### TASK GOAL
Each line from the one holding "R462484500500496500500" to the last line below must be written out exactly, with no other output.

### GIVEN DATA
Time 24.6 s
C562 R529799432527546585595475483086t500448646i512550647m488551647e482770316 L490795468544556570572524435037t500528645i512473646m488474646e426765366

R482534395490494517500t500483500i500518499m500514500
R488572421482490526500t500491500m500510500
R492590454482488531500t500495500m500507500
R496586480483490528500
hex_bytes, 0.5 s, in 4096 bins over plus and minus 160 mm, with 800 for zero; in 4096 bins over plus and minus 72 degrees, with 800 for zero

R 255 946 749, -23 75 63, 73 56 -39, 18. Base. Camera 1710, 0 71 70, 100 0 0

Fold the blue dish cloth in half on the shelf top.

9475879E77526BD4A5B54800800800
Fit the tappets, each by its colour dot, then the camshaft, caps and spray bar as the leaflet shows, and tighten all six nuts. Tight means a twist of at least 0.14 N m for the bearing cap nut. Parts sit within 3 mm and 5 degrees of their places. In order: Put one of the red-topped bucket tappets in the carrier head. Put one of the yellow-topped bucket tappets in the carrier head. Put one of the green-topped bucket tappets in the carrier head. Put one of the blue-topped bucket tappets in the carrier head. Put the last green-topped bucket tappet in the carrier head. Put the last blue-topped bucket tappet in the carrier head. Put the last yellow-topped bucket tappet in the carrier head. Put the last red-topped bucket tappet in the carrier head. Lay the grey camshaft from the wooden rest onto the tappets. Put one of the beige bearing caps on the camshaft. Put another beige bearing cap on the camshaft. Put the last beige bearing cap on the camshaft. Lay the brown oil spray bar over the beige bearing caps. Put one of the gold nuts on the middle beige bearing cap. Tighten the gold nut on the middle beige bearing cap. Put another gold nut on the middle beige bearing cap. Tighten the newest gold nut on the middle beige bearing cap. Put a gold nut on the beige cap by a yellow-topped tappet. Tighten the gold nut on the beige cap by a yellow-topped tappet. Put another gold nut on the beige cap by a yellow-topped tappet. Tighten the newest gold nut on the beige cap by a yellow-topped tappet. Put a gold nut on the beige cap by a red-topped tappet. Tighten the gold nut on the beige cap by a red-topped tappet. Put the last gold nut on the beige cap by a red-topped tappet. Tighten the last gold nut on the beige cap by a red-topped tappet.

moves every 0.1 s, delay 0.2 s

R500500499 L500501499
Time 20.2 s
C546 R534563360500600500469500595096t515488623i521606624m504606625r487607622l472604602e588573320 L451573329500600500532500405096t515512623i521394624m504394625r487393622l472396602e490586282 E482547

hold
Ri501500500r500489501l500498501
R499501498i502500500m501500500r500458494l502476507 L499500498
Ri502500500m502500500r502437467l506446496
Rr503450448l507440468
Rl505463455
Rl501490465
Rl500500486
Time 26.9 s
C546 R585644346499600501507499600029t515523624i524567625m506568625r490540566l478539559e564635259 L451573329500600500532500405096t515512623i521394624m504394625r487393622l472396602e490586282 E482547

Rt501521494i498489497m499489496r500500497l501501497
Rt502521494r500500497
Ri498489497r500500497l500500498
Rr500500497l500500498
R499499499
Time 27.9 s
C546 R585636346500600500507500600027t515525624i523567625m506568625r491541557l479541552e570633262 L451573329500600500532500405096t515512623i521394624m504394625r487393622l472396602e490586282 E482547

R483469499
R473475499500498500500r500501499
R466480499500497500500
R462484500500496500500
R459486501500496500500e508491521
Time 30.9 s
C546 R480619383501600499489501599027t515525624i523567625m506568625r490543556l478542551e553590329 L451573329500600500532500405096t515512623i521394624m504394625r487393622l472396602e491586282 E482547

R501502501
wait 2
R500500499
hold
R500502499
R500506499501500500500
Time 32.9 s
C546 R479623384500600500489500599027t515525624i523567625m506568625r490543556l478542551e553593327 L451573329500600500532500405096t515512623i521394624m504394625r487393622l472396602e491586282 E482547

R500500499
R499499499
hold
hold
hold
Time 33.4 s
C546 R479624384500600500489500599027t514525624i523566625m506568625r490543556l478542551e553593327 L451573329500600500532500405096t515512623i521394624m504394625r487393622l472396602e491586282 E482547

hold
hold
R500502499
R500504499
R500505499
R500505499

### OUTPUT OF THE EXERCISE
R462484500500496500500
R459486501500496500500e508491521
Time 30.9 s
C546 R480619383501600499489501599027t515525624i523567625m506568625r490543556l478542551e553590329 L451573329500600500532500405096t515512623i521394624m504394625r487393622l472396602e491586282 E482547

R501502501
wait 2
R500500499
hold
R500502499
R500506499501500500500
Time 32.9 s
C546 R479623384500600500489500599027t515525624i523567625m506568625r490543556l478542551e553593327 L451573329500600500532500405096t515512623i521394624m504394625r487393622l472396602e491586282 E482547

R500500499
R499499499
hold
hold
hold
Time 33.4 s
C546 R479624384500600500489500599027t514525624i523566625m506568625r490543556l478542551e553593327 L451573329500600500532500405096t515512623i521394624m504394625r487393622l472396602e491586282 E482547

hold
hold
R500502499
R500504499
R500505499
R500505499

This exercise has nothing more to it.